Comment: The -n specifies the total number of processing elements (PE) and -N the PEs per node. The -n has to be less or equal to 32*<number_of_nodes> and -N less or equal to 32. Finally, the -n value divided by the -N value has to be less or equal than the <number_of_nodes>. You can increase the number of nodes as needed and vary the remaining parameters accoridingly.

  • Description: Pure MPI application on two nodes in wide-AVX mode (no OpenMP)
 <number_of_nodes>:  2
 <aprun_command>:  aprun -n 32 -N 16 -d 2 <exe>

Comment: The -d 2 is used to place the PEs evenly among the cores on the node. This doubles the memory bandwidth and floating point unit per PE.

  • Description: Mixed (Hybrid) MPI OpenMP application on two nodes
 <number_of_nodes>:  2
 <nt>: 8
 <aprun_command>:  aprun -n 8 -N 4 -d $OMP_NUM_THREADS <exe>

Comment: In addition to the constraints mentioned above, the -d value times the -N value has to be less or equal to 32. This configuration runs one processing element per NUMA domain and each PE spawns 8 threads.

XC30 Platform

The compute nodes of the XC30 platform Hornet feature two SandyBridge processors with 8 cores and one NUMA domain each resulting in a total of 16 cores and 2 NUMA domains per node. One conceptual difference between the Interlagos nodes on the XE6 and the SandyBridge nodes on the XC30 is the Hyperthreading feature of the SandyBridge processor. Hyperthreading is always booted and whether it is used or not is controlled via the -j option to aprun. Using -j 2 enables Hyperthreding while -j 1 (the default) does not. With Hyperthreading enabled, the compute node on the XC30 disposes 32 cores instead of 16.

  • Description: Pure MPI application on two nodes fully packed (no OpenMP) with Hyperthreads
 <number_of_nodes>:  2
 <aprun_command>:  aprun -n 64 -N 32 -j 2 <exe>

  • Description: Pure MPI application on two nodes fully packed (no OpenMP) without Hyperthreads
 <number_of_nodes>:  2
 <aprun_command>:  aprun -n 32 -N 16 -j 1 <exe>

Comment: Here you can also omit the -j 1 option as it is the default. This configuration corresponds to the wide-AVX case on the XE6 nodes.

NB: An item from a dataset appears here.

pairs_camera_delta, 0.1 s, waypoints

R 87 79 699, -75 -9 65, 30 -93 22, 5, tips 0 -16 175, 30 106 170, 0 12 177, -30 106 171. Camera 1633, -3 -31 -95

  • Description: Mixed (Hybrid) MPI OpenMP application on two nodes with Hyperthreading.
 <number_of_nodes>:  2
 <nt>: 2
 <aprun_command>:  aprun -n 32 -N 16 -d $OMP_NUM_THREADS -j 2 <exe>

General remarks for both platforms

The aprun allows to start an application with more OpenMP threads than compute cores available. This oversubscription results in a substantial performance degradation. The same happens if the -d value is smaller than the number of OpenMP threads used by the application. Furthermore, for the Intel programming environment an additional helper thread per processing element is spawned which can lead to an oversubscription. Here, one can use the -cc numa_node or the -cc none option to aprun to avoid this obersubscription of hardware. The default behavrior, i.e. if no -cc is specified, is as if -cc cpu is used which means that each processing element and thread is pinned to a processor. Please consult the aprun man page. Another popular option to aprun is -ss which forces memory allocation to be constrained in the same node as the processing element or thread is constrained. One can use the xthi.c utility to check the affinity of threads and processing elements.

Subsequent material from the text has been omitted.